Great post! Just heard about this from one of our customers who slacked me with "He is describing Ascend.io!" :-)

Having spent 15+ years writing big data pipelines and building teams who do the same, I couldn't agree more... the conceptual model we're all quite comfortable with is this notion of cascading, materialized views. The challenge, however, is that they are expensive to maintain in a big data pipeline context -- paid either in system resource cost, or developer cost. The only reasonable way to achieve this is a fundamental shift away from imperative pipelines, and to declarative orchestration (a few folks mention this as well). We've seen this in other domains with technologies like React, Terraform, Kubernetes, and more to great success.

I've written about this in tldr form @ https://www.ascend.io/data-engineering/, namely the evolution from ETL, to ELT, to (ETL)+, to Declarative. A also gave a more detailed tech talk on this topic @ https://www.youtube.com/watch?v=JcVTXC0qPwE.

For those who are interested in a longer white paper on data orchestration methodologies, namely imperative vs declarative, this is a good read: https://info.ascend.io/hubfs/Whitepapers/Whitepaper-Orchestr...

sasad|5 years ago

What are some of the limitations of dbt ?

camone|5 years ago

dbt doesn't do much automation/ETL outside of the database you're working in, as other tools might be able to.

That being said, it's very powerful, I love it

lincpa|5 years ago

[deleted]

xodast1|5 years ago

so each data pipeline is a pure function ? hmm geez if we had something that was all about pure functions and how they can be used to express real life problems.

gregw2|5 years ago

Whoever wrote this hasn't worked on medium-complicated data pipelines / ETL logic.

It's pretty non-trivial to try to make an effective-dated slowly changing dimension with materialized views.
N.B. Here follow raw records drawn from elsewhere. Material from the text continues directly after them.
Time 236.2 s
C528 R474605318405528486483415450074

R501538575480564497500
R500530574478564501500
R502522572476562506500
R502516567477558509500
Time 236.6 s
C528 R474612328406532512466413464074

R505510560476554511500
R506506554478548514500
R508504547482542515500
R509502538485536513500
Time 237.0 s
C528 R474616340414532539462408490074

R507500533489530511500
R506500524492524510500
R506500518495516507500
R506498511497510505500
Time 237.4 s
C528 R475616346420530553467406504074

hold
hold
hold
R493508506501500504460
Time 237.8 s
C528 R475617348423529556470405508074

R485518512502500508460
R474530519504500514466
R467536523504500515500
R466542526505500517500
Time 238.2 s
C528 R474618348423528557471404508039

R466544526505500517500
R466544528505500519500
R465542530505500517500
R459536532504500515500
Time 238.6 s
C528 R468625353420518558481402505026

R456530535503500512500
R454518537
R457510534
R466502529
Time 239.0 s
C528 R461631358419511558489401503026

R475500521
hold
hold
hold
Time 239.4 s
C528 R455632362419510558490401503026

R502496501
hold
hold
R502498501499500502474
A good tool makes the medium-difficulty stuff easy, and the complicated stuff possible. Materialized views do only the former.
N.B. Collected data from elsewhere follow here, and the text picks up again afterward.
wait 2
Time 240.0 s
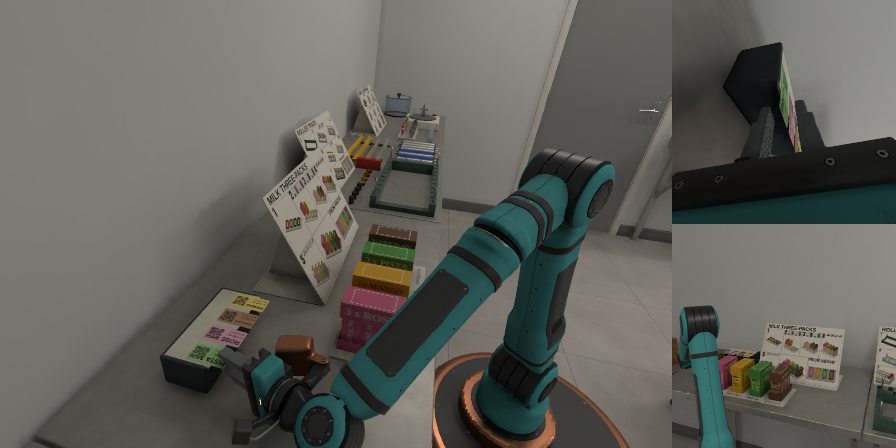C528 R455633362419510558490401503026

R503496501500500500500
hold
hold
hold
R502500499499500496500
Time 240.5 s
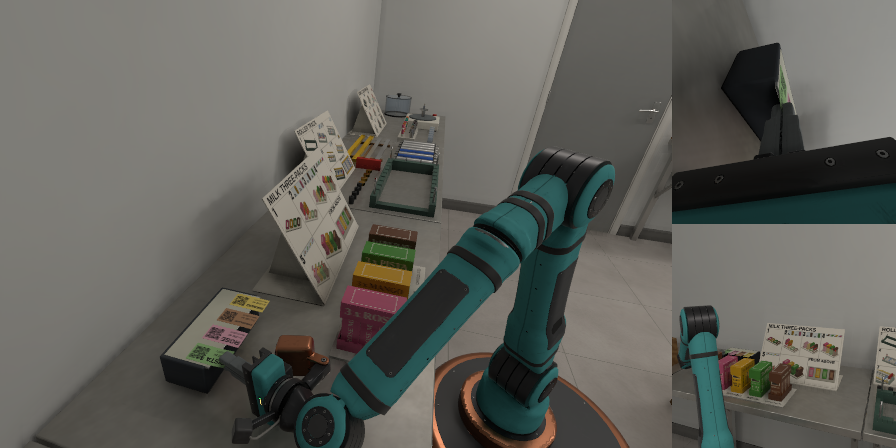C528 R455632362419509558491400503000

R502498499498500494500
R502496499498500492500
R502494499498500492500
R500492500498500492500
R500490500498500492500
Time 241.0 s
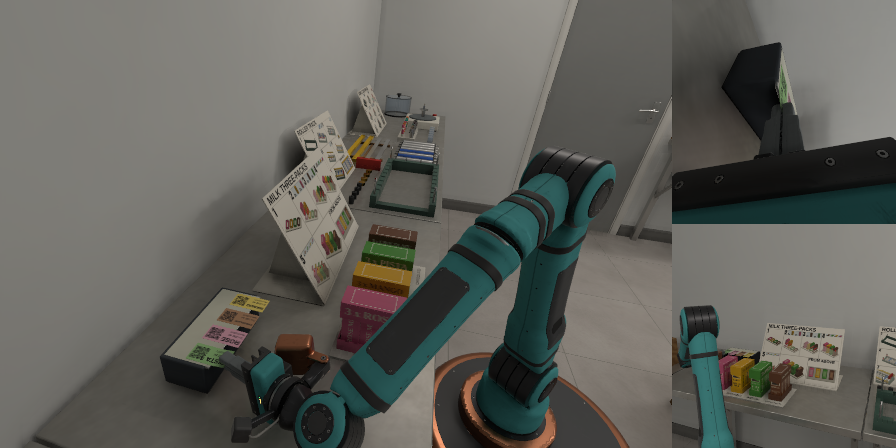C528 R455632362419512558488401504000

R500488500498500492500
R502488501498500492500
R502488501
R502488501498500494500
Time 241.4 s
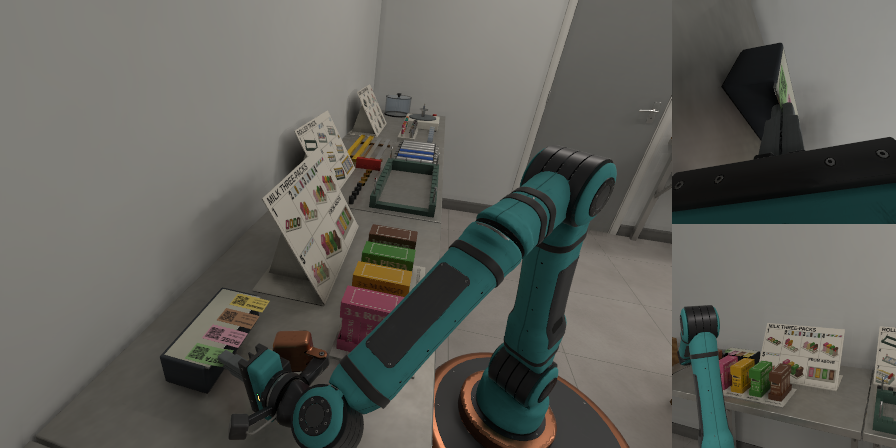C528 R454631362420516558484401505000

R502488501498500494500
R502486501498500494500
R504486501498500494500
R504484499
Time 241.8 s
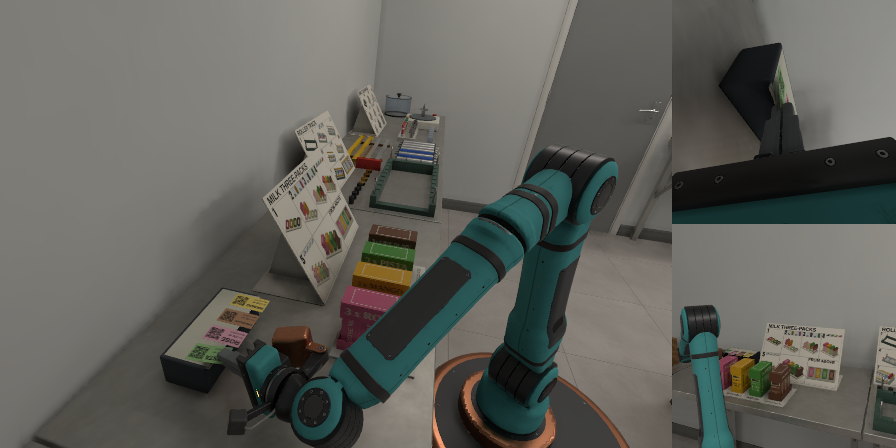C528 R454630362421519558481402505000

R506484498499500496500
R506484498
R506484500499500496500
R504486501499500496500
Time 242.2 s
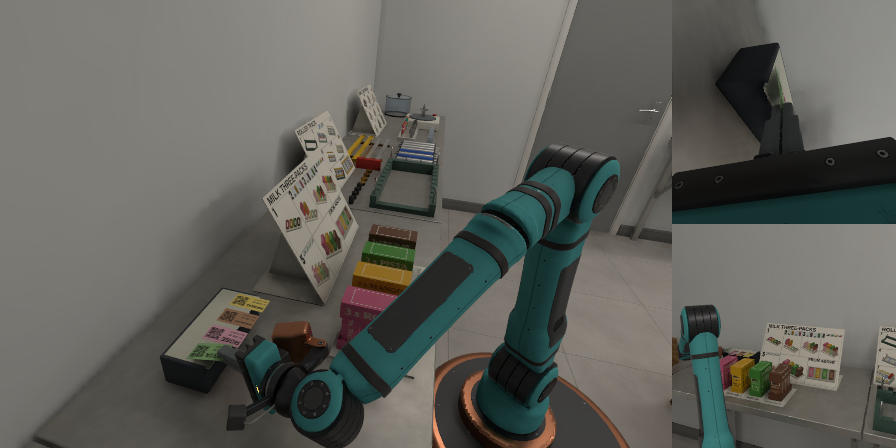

I would love to be wrong about this.

nchammas|5 years ago

Author here.

Are you thinking of a specific implementation of materialized views? Most implementations from traditional RDBMSs would indeed be too limiting to use as a general data pipeline building block.
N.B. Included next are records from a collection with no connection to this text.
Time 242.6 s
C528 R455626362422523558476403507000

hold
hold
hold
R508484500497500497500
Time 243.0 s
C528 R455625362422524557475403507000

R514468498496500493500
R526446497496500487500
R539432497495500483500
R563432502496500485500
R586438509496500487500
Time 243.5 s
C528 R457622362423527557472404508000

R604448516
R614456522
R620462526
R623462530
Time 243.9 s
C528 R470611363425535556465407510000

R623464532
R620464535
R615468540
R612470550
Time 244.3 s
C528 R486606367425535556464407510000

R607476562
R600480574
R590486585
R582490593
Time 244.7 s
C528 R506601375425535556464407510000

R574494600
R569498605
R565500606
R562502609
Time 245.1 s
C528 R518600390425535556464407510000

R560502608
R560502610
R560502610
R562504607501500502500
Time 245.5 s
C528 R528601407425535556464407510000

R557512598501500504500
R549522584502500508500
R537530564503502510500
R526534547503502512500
The post doesn't argue that, though. It's more about using materialized views as a conceptual model for understanding data pipelines, and hinting at some recent developments that may finally make them more suitable for more widespread use.

From the conclusion:

> The ideas presented in this post are not new. But materialized views never saw widespread adoption as a primary tool for building data pipelines, likely due to their limitations and ties to relational database technologies. Perhaps with this new wave of tools like dbt and Materialize we’ll see materialized views used more heavily as a primary building block in the typical data pipeline.

atwebb|5 years ago

You can absolutely get complicated data models nailed using views. Some of the views get unwieldly and a bit long but it can be done. The catch is in incrementally loading the aggregate tables or self referencing (even then the underlying views are essentially functions to be included). I scanned the article and have followed materialize.io for a bit and built pipelines that handle what is essentially the awfulness of performantly updating materialized views.

I'm not a master but believe a core piece of truth for data:

Move the data as little as possible

If you can use federated query (cost/performance is acceptable), do so. If you can use materialized views, do so. Data replication has tons of issues, you almost always have the 2 generals problem and reconciliation / recompile procedures. If you don't move the data, the original storage is the source and it is always right.

I think I went way out of responding directly to you, I do think materialize.io and delta lake and declarative pipelines are the solution to 95% of the data problems out there.

I'm speaking conceptually about materialized views as system implementations differ.